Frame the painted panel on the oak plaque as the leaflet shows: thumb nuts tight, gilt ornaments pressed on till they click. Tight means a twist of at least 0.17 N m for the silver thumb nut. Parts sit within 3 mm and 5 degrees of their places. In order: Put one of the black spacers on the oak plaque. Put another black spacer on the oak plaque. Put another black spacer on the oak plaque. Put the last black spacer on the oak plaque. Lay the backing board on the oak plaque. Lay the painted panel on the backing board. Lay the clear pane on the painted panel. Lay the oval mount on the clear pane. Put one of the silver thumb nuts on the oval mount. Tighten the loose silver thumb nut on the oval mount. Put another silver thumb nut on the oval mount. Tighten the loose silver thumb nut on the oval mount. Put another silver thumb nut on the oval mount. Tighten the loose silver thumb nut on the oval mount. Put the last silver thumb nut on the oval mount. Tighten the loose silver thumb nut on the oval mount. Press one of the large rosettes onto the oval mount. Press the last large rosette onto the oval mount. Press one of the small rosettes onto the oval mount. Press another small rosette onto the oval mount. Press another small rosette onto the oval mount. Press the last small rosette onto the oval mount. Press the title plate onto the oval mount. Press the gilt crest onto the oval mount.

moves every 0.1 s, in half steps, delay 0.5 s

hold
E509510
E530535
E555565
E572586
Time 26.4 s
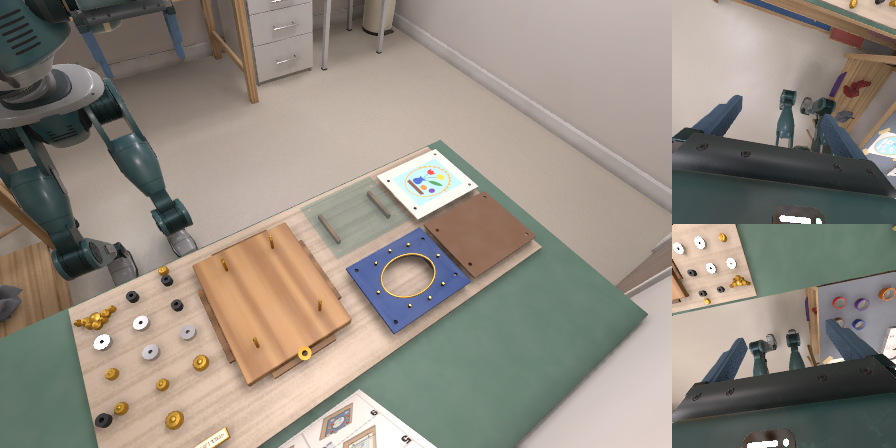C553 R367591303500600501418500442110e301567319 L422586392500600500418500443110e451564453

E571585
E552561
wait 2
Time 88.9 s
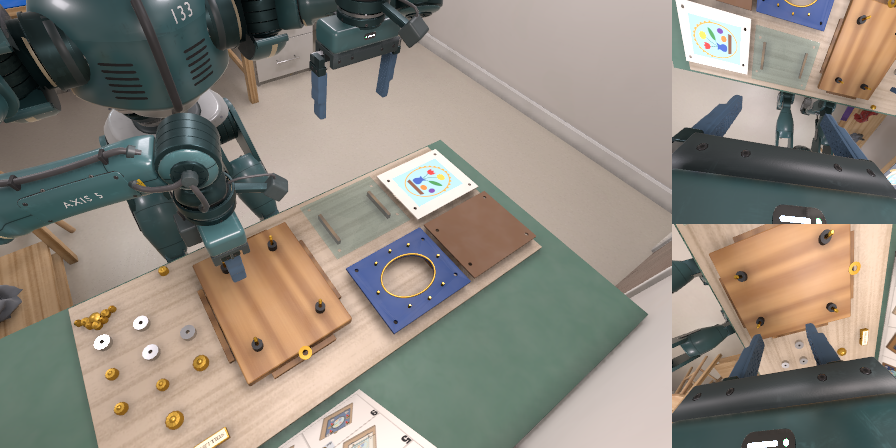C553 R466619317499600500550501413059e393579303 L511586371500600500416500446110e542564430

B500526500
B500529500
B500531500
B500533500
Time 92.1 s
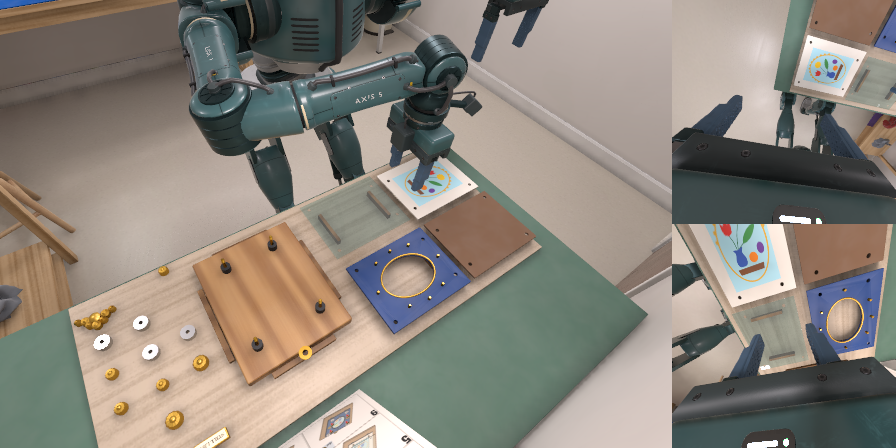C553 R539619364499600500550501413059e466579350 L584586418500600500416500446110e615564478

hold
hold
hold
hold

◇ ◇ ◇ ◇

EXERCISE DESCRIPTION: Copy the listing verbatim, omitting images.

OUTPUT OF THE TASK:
Frame the painted panel on the oak plaque as the leaflet shows: thumb nuts tight, gilt ornaments pressed on till they click. Tight means a twist of at least 0.17 N m for the silver thumb nut. Parts sit within 3 mm and 5 degrees of their places. In order: Put one of the black spacers on the oak plaque. Put another black spacer on the oak plaque. Put another black spacer on the oak plaque. Put the last black spacer on the oak plaque. Lay the backing board on the oak plaque. Lay the painted panel on the backing board. Lay the clear pane on the painted panel. Lay the oval mount on the clear pane. Put one of the silver thumb nuts on the oval mount. Tighten the loose silver thumb nut on the oval mount. Put another silver thumb nut on the oval mount. Tighten the loose silver thumb nut on the oval mount. Put another silver thumb nut on the oval mount. Tighten the loose silver thumb nut on the oval mount. Put the last silver thumb nut on the oval mount. Tighten the loose silver thumb nut on the oval mount. Press one of the large rosettes onto the oval mount. Press the last large rosette onto the oval mount. Press one of the small rosettes onto the oval mount. Press another small rosette onto the oval mount. Press another small rosette onto the oval mount. Press the last small rosette onto the oval mount. Press the title plate onto the oval mount. Press the gilt crest onto the oval mount.

moves every 0.1 s, in half steps, delay 0.5 s

hold
E509510
E530535
E555565
E572586
Time 26.4 s
C553 R367591303500600501418500442110e301567319 L422586392500600500418500443110e451564453

E571585
E552561
wait 2
Time 88.9 s
C553 R466619317499600500550501413059e393579303 L511586371500600500416500446110e542564430

B500526500
B500529500
B500531500
B500533500
Time 92.1 s
C553 R539619364499600500550501413059e466579350 L584586418500600500416500446110e615564478

hold
hold
hold
hold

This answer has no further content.